Crippling in the installation debt and rising inflation, Pakistani Prime Minister Imran Khan on Wednesday claimed that the country’s economic conditions were still ‘better than India’. Overcoming the Prime Session of the 2022 International Summit in Islamabad, PM Imran Khan confirmed that inflation was not a problem that only Pakistan dealing with and added that the gas rate was still cheaper than countries such as the US, UK and India.
“Inflation is not a problem only Pakistan, the whole world suffers from him. Joe Biden is being attacked by Donald Trump with price increases, Boris Johnson is being attacked in parliament. His own parliamentary members say gas fares. Can Pakistan do it in this case? Pakistan is still cheaper than Most countries. Look at our gasoline and diesel prices and compare with India and Bangladesh, we are the cheapest country, “he said at a meeting of business leaders.
Forced to make a difficult decision because of the IMF pressure: Pakistan Finance min
Imran Khan’s statement came when Pakistan looked at bankruptcy with his own federal finance minister Shaukat Tarin who admitted that the country was forced to take some ‘difficult decisions’ due to the pressure of the International Monetary Fund (IMF). The country driven by debt wants to revive important funds at USD 6 billion (EFF), which has forced the government led by Imran Khan to implement a new raft from the saving steps on the population.
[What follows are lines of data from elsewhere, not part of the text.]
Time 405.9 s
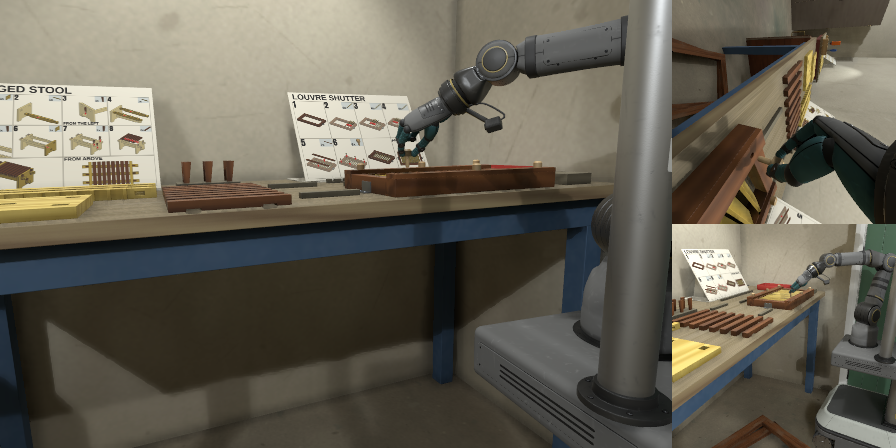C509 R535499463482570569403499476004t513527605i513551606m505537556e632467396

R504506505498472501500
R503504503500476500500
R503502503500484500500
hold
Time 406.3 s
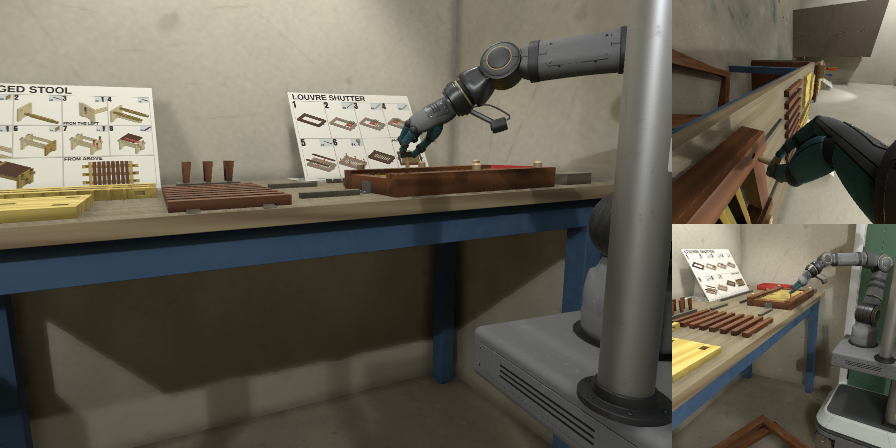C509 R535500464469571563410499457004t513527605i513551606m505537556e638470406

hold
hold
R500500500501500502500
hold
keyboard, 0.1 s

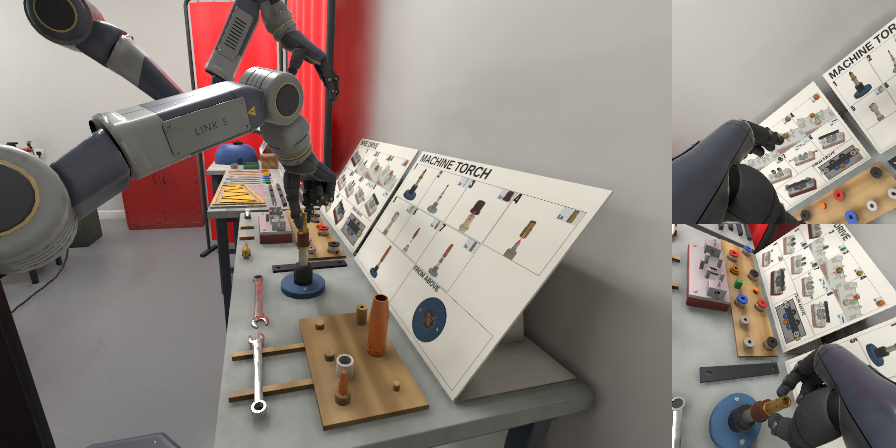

Apart from its efforts, Pakistan’s consideration for the settlement of the sixth review and release of Tranche USD 1 billion was suspended by the IMF on January 10 after receiving a request from the Pakistani government, the IMF Executive Board decided to postpone the meeting.
A harder day ahead for Pakistan
Lately, Pakistan has witnessed the devaluation of the currency, high inflation, a surge in the level of gasoline, and the transaction deficit runs by aggravating economic problems. Defending the price surge, Shaukat Tarin said that the increase was the result of the IMF advice to increase petroleum development (PDL) levies. Pakistani opposition has accused the government to hand over the Pakistani state bank to the Bank of the IMF.
Apart from the international organization, Pakistan has also regularly borrowed from the United Arab Emirates (UAE) which set a tight clause for Imran Khan-LED countries in exchange for a loan package of $ 4.2 billion. The last time was borrowed from the Arabs, forced to pay back loans by taking a loan with the same number of China.
In turn, Pakistan must pay more than Rs 26 billion in interest costs to China to pay debts that are due in the fiscal year 2020-21. Reportedly, the country’s lack of money also faced a “hidden debt” score with a total of $ 385 billion due to the China Belt and Road Initiative (BRI) project.